From docker-compose to Voltainer in one script

Tracebind compiles authorized browser sessions into typed APIs. To do that, it drives Auto Browser — an open-source controller that fronts an Xvfb + Chromium runtime via Playwright and exposes a REST/MCP API. Auto Browser ships as a docker-compose stack. We don't run Docker.

This post is the honest log of converting Auto Browser to Voltainer, ArmoredGate's hardened systemd-nspawn platform, in a single bring-up script. Useful if you are evaluating Voltainer, considering systemd-nspawn for production workloads, or trying to wean a non-trivial container stack off Docker. We will not pretend the conversion was clean. It was not. The script is now scripts/voltainer-up.sh and runs end-to-end in about thirty minutes on a cold host. Here is what got us there.

Starting point

Auto Browser's docker-compose.yml declares two services:

browser-node — Debian base image with Xvfb, Chromium, and a small Python supervisor that boots a Playwright server on :9223 plus VNC on :5900 and noVNC on :6080.
controller — FastAPI service on :8000 that talks to browser-node over WebSocket, exposes the REST/MCP surface, and persists session metadata to a shared volume.

The compose file mounts a named volume at /data on both services, runs them on a user-defined bridge network, and forwards a handful of ports to the host. Standard pattern. Nothing exotic.

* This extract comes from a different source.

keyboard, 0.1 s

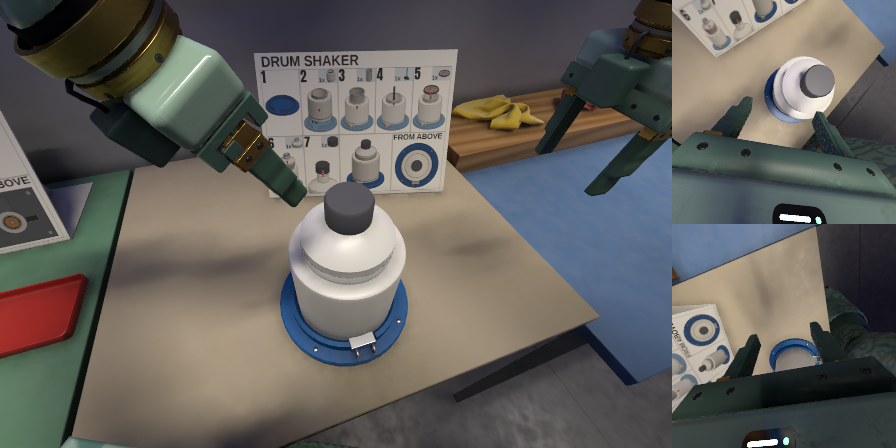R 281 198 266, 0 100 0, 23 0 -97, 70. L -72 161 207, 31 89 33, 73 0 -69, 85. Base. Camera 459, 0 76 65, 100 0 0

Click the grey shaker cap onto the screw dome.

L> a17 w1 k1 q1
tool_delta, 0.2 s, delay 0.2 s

The translation target was Voltainer, which converts OCI images into systemd-nspawn machines with Landlock confinement, capability dropping, seccomp filtering, and CAS-backed content storage. Voltainer manifests are JSON; bring-up is two shell commands: voltainer create $manifest_id then voltainer start $manifest_id. The ArmoredForge build tool sits in the middle, taking an OCI tarball and producing the manifest plus the CAS blobs.

The plan looked clean on paper:

buildah bud the two Dockerfiles into OCI images.
buildah push them as docker-archive tarballs.
forge convert --input-tarball to emit a Voltainer manifest per service plus a content-addressed blob store.
jq an overrides layer into each manifest to wire env, ports, and bind mounts.
voltainer create and voltainer start both services on the voltbr0 bridge.

In practice each of those steps surfaced something. We will go through them in order.

Stage 1 — buildah

This was the easy part. buildah is a drop-in for docker build in 95% of cases. Auto Browser's Dockerfiles use multi-stage builds, COPY with chown, ARG/ENV mixing, and a HEALTHCHECK. All of it just worked under buildah with the same arguments. We use --layers for the build cache so re-runs are seconds, not minutes:

buildah bud --layers -t auto-browser-browser-node:1.1.0 \
  -f browser-node/Dockerfile browser-node/

The output goes to buildah's local store; buildah push then exports each image as a tarball ArmoredForge can read.

Stage 2 — ArmoredForge convert

ArmoredForge does the actual work of turning an OCI tarball into a Voltainer manifest. It walks the image, content-addresses every file into the shared CAS (/var/armored/cas/blobs/), and emits a manifest JSON that points at the blob set.

The first run looked alarming. The browser-node image is 1.69 GiB extracted, nearly all of it Chromium and Playwright vendor binaries. ArmoredForge's scanner flagged 18,233 secrets, 481 malware hits, 33 forbidden items, and quarantined 423 files. Most of this is what scanners always flag inside Chromium: test certificates, example API keys checked into the Chromium source for crypto unit tests, OpenSSL test vectors, compressed test artifacts in .pyc form. The signal is in the small subset that is not inside chromium-*/, and after filtering to /opt/browser-node, /app, and /usr/local/lib/ the real-finding count is small. Don't ship the raw scan numbers to customers; do triage them by code path.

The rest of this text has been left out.